What keeps IU Health's VP of quality, safety and performance improvement up at night — and makes her get out of bed in the AM

Michele Saysana, MD, has served as vice president of quality, safety and performance improvement at Indianapolis-based Indiana University Health since 2017.

Her biggest takeaway on quality improvement and safety efforts? It's a marathon, not a sprint.

"You have to be in it for the long haul." she said. "You need to keep practicing and training."

Here, Dr. Saysana reflects on some of her key accomplishments and challenges in her first two years in the role, and shares advice for other safety and quality leaders.

Editor's note: Responses have been lightly edited for length and clarity.

Question: What safety or quality initiative are you most excited about right now?

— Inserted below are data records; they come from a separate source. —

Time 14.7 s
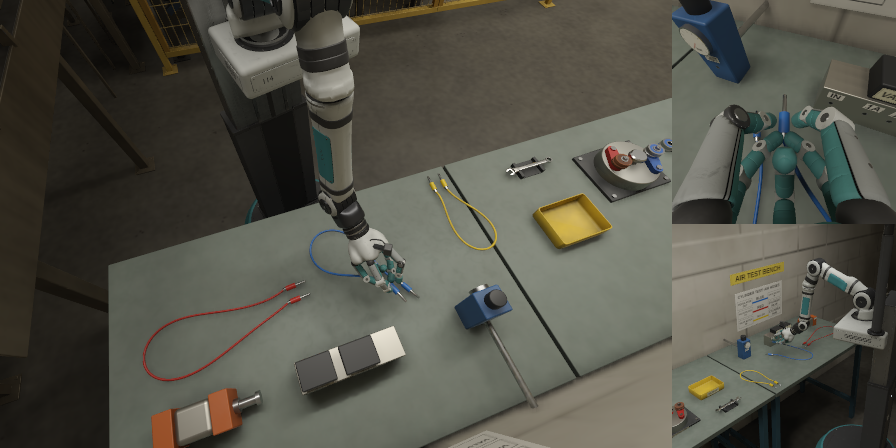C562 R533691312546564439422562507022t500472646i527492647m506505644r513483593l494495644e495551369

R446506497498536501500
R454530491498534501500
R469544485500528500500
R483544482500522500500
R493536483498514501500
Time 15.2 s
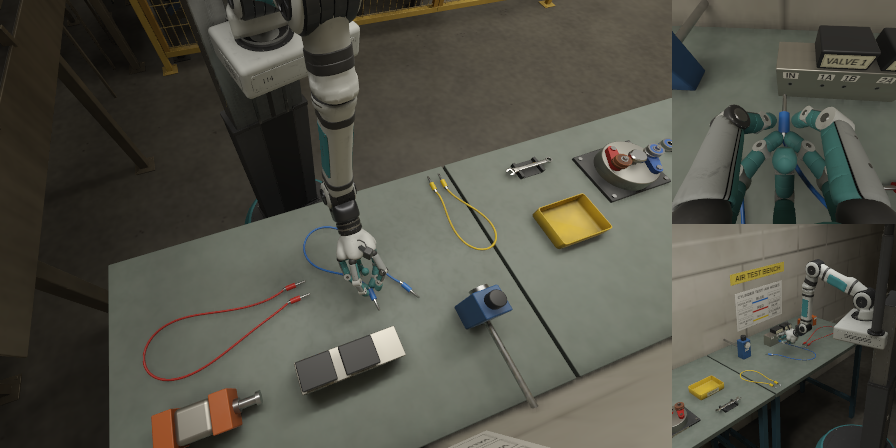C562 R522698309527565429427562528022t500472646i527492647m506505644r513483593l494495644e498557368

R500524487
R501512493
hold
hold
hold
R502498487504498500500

Dr. Michele Saysana: We recently implemented a new quality initiative focused on how to better understand care goals and preferences for patients at the end of life. We've realized we need to have these types of conversations with patients before they come to the hospital for end-of-life care. These discussions should be happening when patients are visiting their primary care physician or specialist. We're really excited about moving this initiative beyond the walls of our hospital. We're thinking about how to involve not just physicians, but also our nurses, chaplains, social workers, etc. 

Q: What is the No. 1 challenge you are facing in your role and how are you tackling it?

MS: Quality and safety tend to be at the intersection of many different healthcare priorities, such as payment reform, patient experience or interoperability. The No. 1 challenge is how to connect the dots between all of those different things and help leaders understand that it's not 95 different priorities they have to juggle. It's about making sense of our work in a way that helps all of these things.

Every other month, our CMOs, chief nursing officers, patient experience design leaders, and quality and safety leaders formally meet to talk about the work they're doing. It's really an effort to help everyone see that their work is all connected. After these meetings, leaders then bring this message and information back to other team members at their respective regions.  

Q: I know you became IU Health's vice president of quality, safety and performance improvement in 2017. What advice would you give to a leader who's stepping into a similar role for the first time?

MS: I have a couple of friends who are also pediatricians, and we all ended up in similar quality and safety roles within about six months of each other. It was great because we were able to network with each other, and we still talk on a regular basis. My advice would be to find people that do quality and safety work in other places and ask them what they've been doing. 

I also think it's important for quality and safety leaders to understand the current state of their own organization and where people are at before they start launching into their own ideas or solutions. Sometimes, the employees you talk to may have way better ideas than you originally had. Understanding what people are already doing and how you can build on that is really key. 

Q: What has been your proudest moment as IU Health's vice president of quality and safety?

MS: This year, it's been really exciting to see all our regions perform very well in terms of decreasing harm in our hospitals. We focused on reducing healthcare-associated infections for the past two years and have seen our teams come together and do great work to achieve fairly aggressive targets. My responsibility was to build on a foundation that was already there. They took it and ran with it and have done amazing work. We're seeing great results, which gives us the opportunity to focus on other areas like mortality and patient experience.

If you could fix one patient safety issue overnight, what would it be? 

MS: What keeps me up at night and gets me out of bed in the morning is the goal of better understanding quality and safety opportunities across the care continuum. If I could fix one thing, it would be to know exactly what's going on in all of our outpatient sites and how we could better help and support those teams. That's really where our patients get the majority of their care — in our primary care offices, emergency departments, infusion centers, etc. We have to get better about focusing on the true continuum of care, rather than just what's going on in our hospitals.